Comment by Luara on July 15, 2014 at 9:19am

I would say that depends on what they DO with their religious / numinous experiences.  If they want to claim that they are a demonstration of extraordinary knowledge which sets that person apart

What extraordinary knowledge do you mean?  I posited someone who has religious experiences but does not conclude from that, that they are in contact with a supernatural being. 

Such a person would not claim they have knowledge direct from the Creator of the Universe. 

Is there some other kind of extraordinary knowledge that such a person might claim? 

If we're to understand these events, we must first separate them from the belief systems which feed on them and make unsubstantiated claims based on them and recognize that they are NATURAL PHENOMENA

How about someone who has religious experiences and does not make any claims about what caused the experience? 

Do you have proof that religious experiences are natural phenomena?

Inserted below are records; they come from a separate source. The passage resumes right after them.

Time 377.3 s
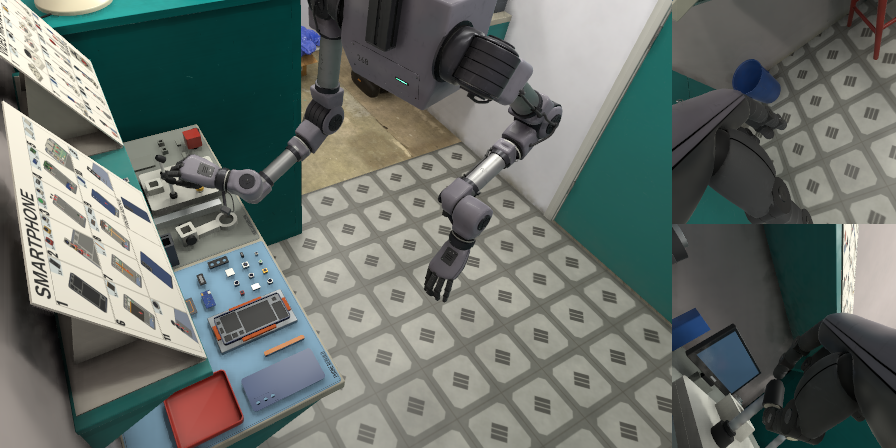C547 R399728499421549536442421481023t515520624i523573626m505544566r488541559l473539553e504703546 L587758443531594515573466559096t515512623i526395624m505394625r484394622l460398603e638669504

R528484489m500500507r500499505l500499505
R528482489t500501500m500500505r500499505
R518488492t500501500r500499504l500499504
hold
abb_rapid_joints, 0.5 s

Comment by Loren Miller on July 15, 2014 at 9:08am

@Luara

I would say that depends on what they DO with their religious / numinous experiences.  If they want to claim that they are a demonstration of extraordinary knowledge which sets that person apart, it's time for the 46-extra-long coat with the wrap-around and buckled sleeves with matching rubber room.  If, on the other hand, they state that it was a personal experience which demonstrates some of the amazing abilities the human body can produce, but is personal and has no necessary impact on others, I'd say that person has a fair grasp of the situation.

During my tenure with the Transcendental Meditation organization, I had some experiences which were genuine jaw-droppers, experiences which at least in some cases were predicted by the teachings of the technique and shared by some though not all others.  I couldn't have manufactured these experiences if I tried, and in many cases, the experience came on me unannounced and unanticipated, totally spontaneously.  My attribution of the causation of those experiences was my continued practice of the TM technique, full stop, and I continued to live my life and do my work as an audio engineer with the organization until I left in December of 1977.

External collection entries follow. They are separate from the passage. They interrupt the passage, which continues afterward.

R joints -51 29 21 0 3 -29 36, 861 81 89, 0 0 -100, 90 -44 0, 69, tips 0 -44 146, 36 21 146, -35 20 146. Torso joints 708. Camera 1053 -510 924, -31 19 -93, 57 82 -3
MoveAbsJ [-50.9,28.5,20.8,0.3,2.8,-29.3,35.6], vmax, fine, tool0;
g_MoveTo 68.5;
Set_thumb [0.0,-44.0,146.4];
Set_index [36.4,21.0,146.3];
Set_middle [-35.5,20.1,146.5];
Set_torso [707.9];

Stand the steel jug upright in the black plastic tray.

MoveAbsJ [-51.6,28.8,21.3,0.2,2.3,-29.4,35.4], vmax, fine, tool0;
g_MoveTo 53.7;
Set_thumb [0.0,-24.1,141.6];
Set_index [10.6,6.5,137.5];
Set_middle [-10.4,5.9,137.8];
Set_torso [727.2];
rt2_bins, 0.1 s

The fact is that numinous experiences are not the exclusive province of any one religion, that they are part of humanity's inherent makeup and as such are accessible to most if not all of humankind, possibly depending on personal neuro-physiological characteristics.  If we're to understand these events, we must first separate them from the belief systems which feed on them and make unsubstantiated claims based on them and recognize that they are NATURAL PHENOMENA ... then study them as such.

Comment by Michael Penn on July 15, 2014 at 9:00am

OK, then god is always a big negative, and I give up here. Have it your way, but readers will see what I was trying to say.

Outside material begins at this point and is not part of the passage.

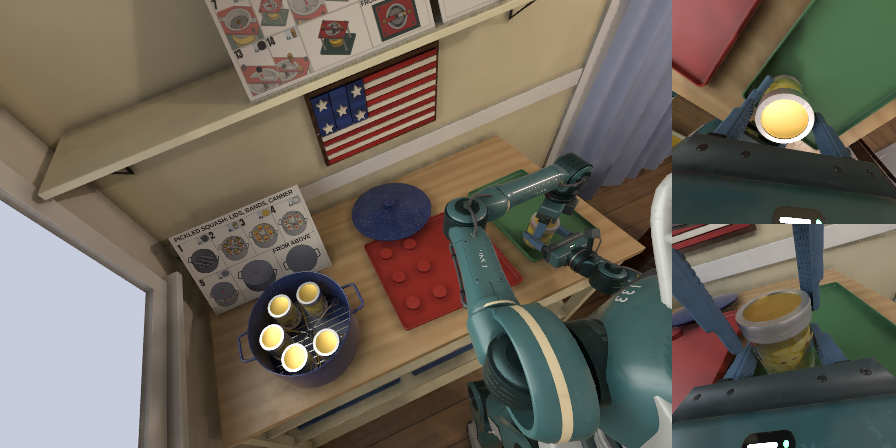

You must understand that in my world I don't deal with things like A, B, and C --going on into X and Y with claims that if one of them was this or that, then you have to believe a certain thing. Some discussions here get into things like that and go on and on forever until the poster finally says he is not talking about reality --just a possibility. You can check that out in Tony's blog "Free Will (Sam Harris." I don't discuss "Neverland" but I will discuss logic on every day terms.

Not talking about reality -- just a possibility. That's hot air!

Apophatic christianity avoids making positive claims about god. OK, let's tell the truth. God is a negative and therfore imaginary. That's my viewpoint until the blog we are in is changed to read "Apophatic Chrisitanity."

Comment by Luara on July 15, 2014 at 8:50am

Mystical and religious experiences are nothing but delusion unless you understand your own mind because no experiences outside of the natural can occur.

Suppose someone does not attribute their religious experience to a supernatural entity.  Are they still delusional and unfit for public office?